The temperature data of each sodium ion battery is simulated according to the size information of the energy loss sodium ion battery in the charging process, for example, a three-dimensional temperature distribution model of the sodium ion battery module 110 is constructed based on the size information of the sodium ion battery, so that the temperature data of the interior of each sodium ion battery is simulated, and the temperature change condition of the sodium ion battery from inside to outside in the charging process is represented. The heat dissipation of the plurality of sodium ion batteries by controlling the output power of the refrigeration system 140 according to the temperature data is a conventional technical means for those skilled in the art, and will not be described in detail herein.

In summary, in the embodiment, the total electric quantity charged by the present charging action of the energy storage cabinet 120 is determined by the remaining battery capacities of the plurality of sodium ion batteries, the charging time required by the present charging action is generated according to the charging strategy of the energy storage cabinet 120, the charging time is divided according to the charging strategy to obtain the first charging time of each charging stage of the charging strategy and the charged electric energy, further, the second charging time of each charging stage of the charging strategy is calculated by the charging coefficient of the sodium ion battery and the current charging information, if the difference value between the first charging time and the second charging time divided on the basis of the charging strategy meets the preset time threshold, the sodium ion battery is in a normal charging state, on the basis of the energy conservation mode, the energy loss in the charging process is determined according to the actual charging capacities of the plurality of sodium ion batteries and the inputted electric energy, the energy loss of each charging stage is determined according to the real-time electric quantity of each sodium ion battery and the inputted electric energy under the first charging time, the temperature data of each sodium ion battery is simulated according to the energy loss of each charging stage and the size information of the sodium ion battery, and the data of each sodium ion battery is calculated according to the reference formula: q=cm (t 2-t 1), where Q represents energy loss during charging of the sodium-ion battery, C represents specific heat capacity of the sodium-ion battery, M represents mass of the sodium-ion battery, t2 represents temperature data of each charging stage of the sodium-ion battery simulated, and t1 represents initial temperature of the sodium-ion battery, that is, ambient temperature.

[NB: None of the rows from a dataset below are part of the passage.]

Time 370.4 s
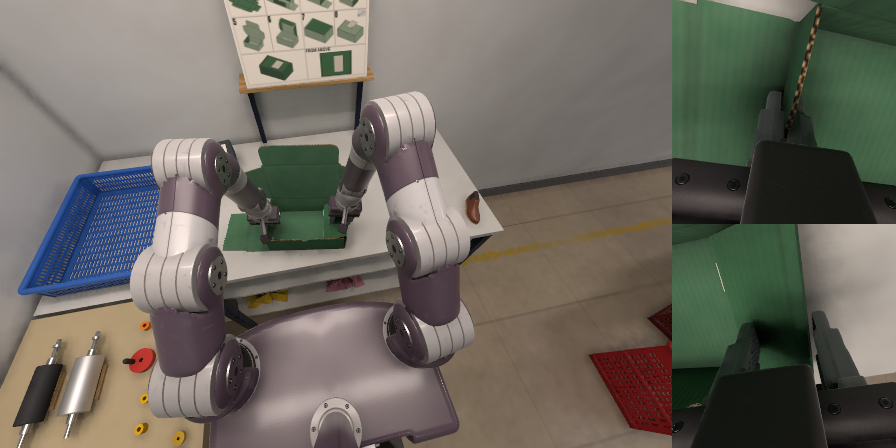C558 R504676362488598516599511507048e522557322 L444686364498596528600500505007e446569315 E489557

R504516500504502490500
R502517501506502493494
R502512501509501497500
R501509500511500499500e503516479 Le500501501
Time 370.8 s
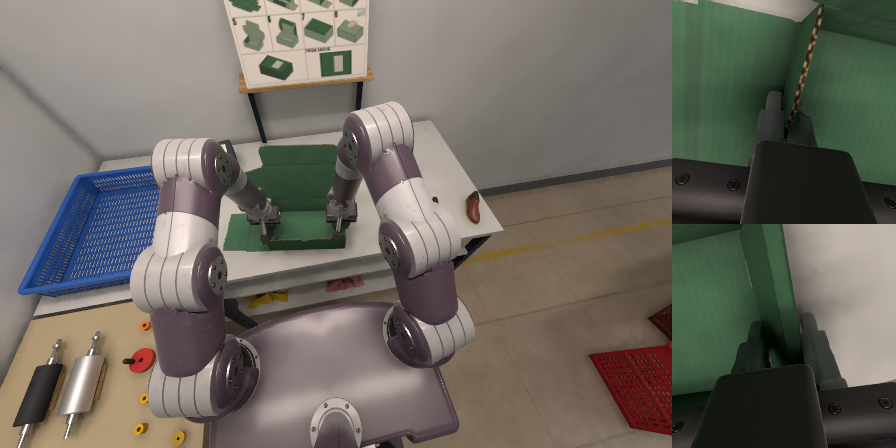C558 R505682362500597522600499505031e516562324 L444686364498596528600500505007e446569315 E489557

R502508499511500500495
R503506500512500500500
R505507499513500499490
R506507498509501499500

The temperature data is used for accurately representing the overall temperature change condition of the sodium ion battery in the charging process, and regulating and controlling the output power of the refrigerating system 140 according to the temperature data timely carries out heat management on the sodium ion battery, so that the thermal runaway phenomenon of the sodium ion battery is avoided.

In one embodiment, the control module 130 is further configured to control the refrigeration system 140 to perform a first control mode to dissipate heat from each of the sodium-ion batteries when the temperature data is detected to be between a trigger temperature for thermal runaway of the sodium-ion batteries and a start temperature for thermal runaway; the first control mode is a heat dissipation mode corresponding to a triggering temperature of the sodium ion battery reaching thermal runaway, wherein the triggering temperature is smaller than the initial temperature; controlling the refrigeration system 140 to execute a second control mode to dissipate heat from each sodium ion battery between detecting that the temperature data is greater than the initial temperature of thermal runaway; the second control mode is a heat dissipation mode corresponding to thermal runaway of the sodium ion battery.

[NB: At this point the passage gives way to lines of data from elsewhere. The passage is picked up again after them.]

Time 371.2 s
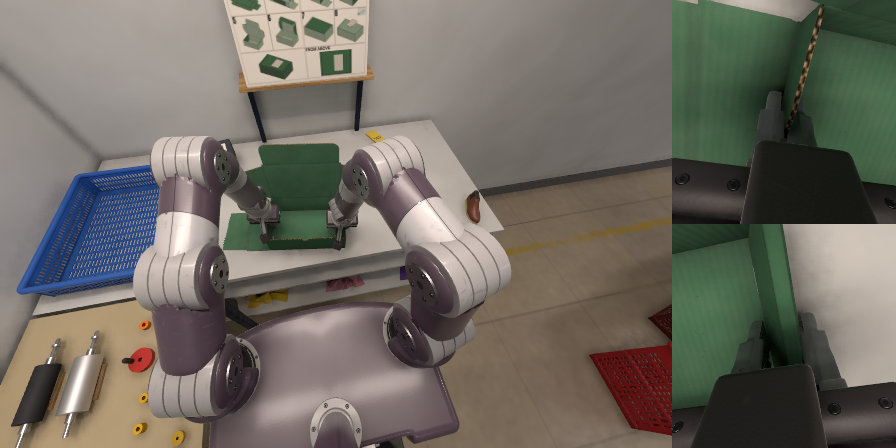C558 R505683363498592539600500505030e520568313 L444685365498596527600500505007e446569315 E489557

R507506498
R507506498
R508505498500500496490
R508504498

In this embodiment, since the internal/external short circuit and the overcharge of the sodium ion battery can cause the battery to have a thermal runaway phenomenon, the triggering temperature of the thermal runaway and the initial temperature of the thermal runaway are set in this embodiment, so as to realize the regulation and control of the safety behavior of the battery. Wherein the trigger temperature is the initial temperature at which the cell begins to abnormally generate heat, indicating that the interior of the cell has begun an exothermic reaction at this time, i.e., the time when the ARC detects significant heat generation within the cell. The onset temperature of thermal runaway reflects the overall thermal stability of the battery, i.e., a battery with a higher value of onset temperature of thermal runaway is more stable at high temperatures. Trigger temperature of thermal runaway of the battery, when the battery is at the trigger temperature, the battery is changed from slow temperature rise to fast temperature rise. The trigger temperature of thermal runaway of the battery is critical to evaluate the safety of the battery, and generally, batteries with higher trigger temperatures are more likely to pass abuse tests, such as heating or needling. The critical temperature at which the mild temperature rise and the abrupt temperature rise are separated is taken as the trigger temperature for thermal runaway.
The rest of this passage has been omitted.